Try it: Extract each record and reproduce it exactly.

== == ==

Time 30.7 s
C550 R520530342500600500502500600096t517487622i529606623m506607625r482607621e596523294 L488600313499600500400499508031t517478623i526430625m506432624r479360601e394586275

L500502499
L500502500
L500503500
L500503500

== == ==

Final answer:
Time 30.7 s
C550 R520530342500600500502500600096t517487622i529606623m506607625r482607621e596523294 L488600313499600500400499508031t517478623i526430625m506432624r479360601e394586275

L500502499
L500502500
L500503500
L500503500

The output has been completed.